GUP may need more caution on NOWAIT, but vma lock is only in fault paths so
IIUC it's fine?
  
Suren Baghdasaryan June 12, 2023, 3:41 p.m. UTC | #6
On Mon, Jun 12, 2023 at 6:28 AM Peter Xu <peterx@redhat.com> wrote:
>
> On Fri, Jun 09, 2023 at 03:30:10PM -0700, Suren Baghdasaryan wrote:
> > On Fri, Jun 9, 2023 at 1:42 PM Peter Xu <peterx@redhat.com> wrote:
> > >
> > > On Thu, Jun 08, 2023 at 05:51:56PM -0700, Suren Baghdasaryan wrote:
> > > > migration_entry_wait does not need VMA lock, therefore it can be dropped
> > > > before waiting.
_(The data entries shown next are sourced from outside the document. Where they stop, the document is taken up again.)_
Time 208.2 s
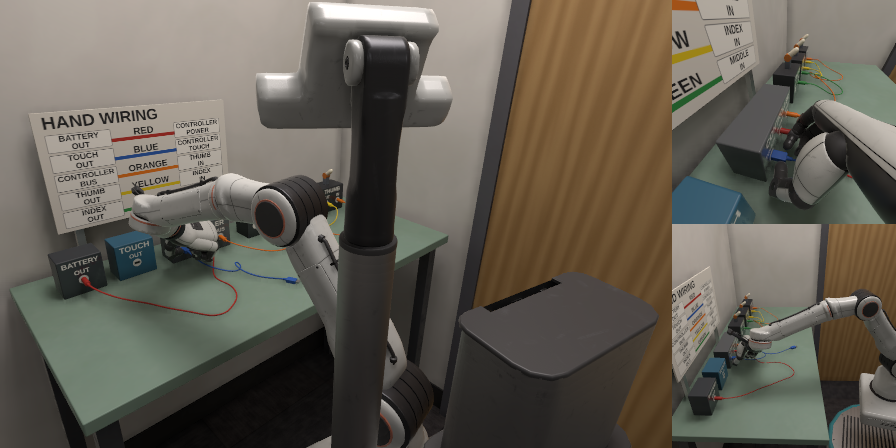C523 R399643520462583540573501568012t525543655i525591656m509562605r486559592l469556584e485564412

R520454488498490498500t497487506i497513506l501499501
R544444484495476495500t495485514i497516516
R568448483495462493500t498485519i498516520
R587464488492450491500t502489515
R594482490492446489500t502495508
Introduce VM_FAULT_VMA_UNLOCKED to indicate that VMA
> > > > lock was dropped while in handle_mm_fault().
> > > > Note that once VMA lock is dropped, the VMA reference can't be used as
> > > > there are no guarantees it was not freed.
> > >
> > > Then vma lock behaves differently from mmap read lock, am I right?  Can we
> > > still make them match on behaviors, or there's reason not to do so?
> >
> > I think we could match their behavior by also dropping mmap_lock here
> > when fault is handled under mmap_lock (!(fault->flags &
> > FAULT_FLAG_VMA_LOCK)).
> > I missed the fact that VM_FAULT_COMPLETED can be used to skip dropping
> > mmap_lock in do_page_fault(), so indeed, I might be able to use
> > VM_FAULT_COMPLETED to skip vma_end_read(vma) for per-vma locks as well
> > instead of introducing FAULT_FLAG_VMA_LOCK. I think that was your idea
> > of reusing existing flags?
>
> Yes.
>
> I'd suggest we move this patch out of the series as it's not really part of
> it on enabling swap + uffd.  It can be a separate patch and hopefully it'll
> always change both vma+mmap lock cases, and with proper reasonings.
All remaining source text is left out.